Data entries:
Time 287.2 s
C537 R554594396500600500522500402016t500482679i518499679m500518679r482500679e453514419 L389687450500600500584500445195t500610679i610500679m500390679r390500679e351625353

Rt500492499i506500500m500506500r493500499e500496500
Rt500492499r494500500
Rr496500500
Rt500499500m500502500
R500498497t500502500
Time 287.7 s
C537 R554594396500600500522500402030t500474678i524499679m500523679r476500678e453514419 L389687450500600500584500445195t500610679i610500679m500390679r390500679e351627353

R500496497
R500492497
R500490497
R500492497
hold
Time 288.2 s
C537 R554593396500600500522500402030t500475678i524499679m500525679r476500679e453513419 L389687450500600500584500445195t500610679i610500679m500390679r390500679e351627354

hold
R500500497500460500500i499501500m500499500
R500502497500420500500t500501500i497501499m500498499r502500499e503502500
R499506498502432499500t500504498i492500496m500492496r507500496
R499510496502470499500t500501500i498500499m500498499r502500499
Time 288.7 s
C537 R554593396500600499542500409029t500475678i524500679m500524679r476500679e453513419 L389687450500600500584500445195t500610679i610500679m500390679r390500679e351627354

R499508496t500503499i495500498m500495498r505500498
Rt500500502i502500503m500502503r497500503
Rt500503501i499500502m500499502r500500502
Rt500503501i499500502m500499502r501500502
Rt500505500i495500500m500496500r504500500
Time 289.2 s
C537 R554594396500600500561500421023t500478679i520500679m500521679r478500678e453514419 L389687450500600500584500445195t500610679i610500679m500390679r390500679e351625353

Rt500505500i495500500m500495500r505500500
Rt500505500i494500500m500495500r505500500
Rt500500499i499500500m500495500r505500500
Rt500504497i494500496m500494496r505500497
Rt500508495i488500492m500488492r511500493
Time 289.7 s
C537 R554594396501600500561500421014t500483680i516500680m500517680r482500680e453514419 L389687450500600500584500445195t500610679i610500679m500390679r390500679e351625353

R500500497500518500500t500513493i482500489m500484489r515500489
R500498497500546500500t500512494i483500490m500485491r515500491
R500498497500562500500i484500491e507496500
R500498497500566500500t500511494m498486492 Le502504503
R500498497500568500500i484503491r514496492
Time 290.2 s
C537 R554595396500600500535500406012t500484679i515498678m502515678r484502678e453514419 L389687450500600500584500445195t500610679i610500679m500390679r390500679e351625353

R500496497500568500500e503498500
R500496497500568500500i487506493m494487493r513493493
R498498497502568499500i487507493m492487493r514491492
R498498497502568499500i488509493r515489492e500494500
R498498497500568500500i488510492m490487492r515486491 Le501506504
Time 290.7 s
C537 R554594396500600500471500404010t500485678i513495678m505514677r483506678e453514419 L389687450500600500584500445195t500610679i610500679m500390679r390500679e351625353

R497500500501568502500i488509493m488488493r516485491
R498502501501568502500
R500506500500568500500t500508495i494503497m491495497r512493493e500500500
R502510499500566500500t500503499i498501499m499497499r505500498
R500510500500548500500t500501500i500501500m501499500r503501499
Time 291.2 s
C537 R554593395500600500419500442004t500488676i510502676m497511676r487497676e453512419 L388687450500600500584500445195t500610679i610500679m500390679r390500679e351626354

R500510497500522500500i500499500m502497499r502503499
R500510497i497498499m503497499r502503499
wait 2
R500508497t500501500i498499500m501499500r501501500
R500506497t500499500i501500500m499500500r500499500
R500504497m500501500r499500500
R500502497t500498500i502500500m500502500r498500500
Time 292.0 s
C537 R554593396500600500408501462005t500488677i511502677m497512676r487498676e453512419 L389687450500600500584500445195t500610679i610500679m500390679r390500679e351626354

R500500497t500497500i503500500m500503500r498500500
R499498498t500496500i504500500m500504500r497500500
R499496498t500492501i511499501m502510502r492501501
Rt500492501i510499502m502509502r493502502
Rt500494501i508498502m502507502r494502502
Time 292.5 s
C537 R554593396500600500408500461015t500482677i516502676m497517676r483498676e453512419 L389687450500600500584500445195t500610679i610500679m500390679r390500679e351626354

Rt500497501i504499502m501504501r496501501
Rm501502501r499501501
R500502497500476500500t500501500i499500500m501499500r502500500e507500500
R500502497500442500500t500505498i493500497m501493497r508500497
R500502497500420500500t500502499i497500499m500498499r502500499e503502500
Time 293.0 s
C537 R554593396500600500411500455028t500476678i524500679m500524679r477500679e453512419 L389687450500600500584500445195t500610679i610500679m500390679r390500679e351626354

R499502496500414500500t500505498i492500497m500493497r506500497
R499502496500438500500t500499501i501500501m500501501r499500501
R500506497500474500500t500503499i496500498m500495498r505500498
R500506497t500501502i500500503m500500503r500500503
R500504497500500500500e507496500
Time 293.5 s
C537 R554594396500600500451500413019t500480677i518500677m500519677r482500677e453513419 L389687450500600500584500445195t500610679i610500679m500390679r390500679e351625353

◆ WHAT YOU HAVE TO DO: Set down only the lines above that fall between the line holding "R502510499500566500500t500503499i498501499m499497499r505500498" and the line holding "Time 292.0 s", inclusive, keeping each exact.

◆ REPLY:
R502510499500566500500t500503499i498501499m499497499r505500498
R500510500500548500500t500501500i500501500m501499500r503501499
Time 291.2 s
C537 R554593395500600500419500442004t500488676i510502676m497511676r487497676e453512419 L388687450500600500584500445195t500610679i610500679m500390679r390500679e351626354

R500510497500522500500i500499500m502497499r502503499
R500510497i497498499m503497499r502503499
wait 2
R500508497t500501500i498499500m501499500r501501500
R500506497t500499500i501500500m499500500r500499500
R500504497m500501500r499500500
R500502497t500498500i502500500m500502500r498500500
Time 292.0 s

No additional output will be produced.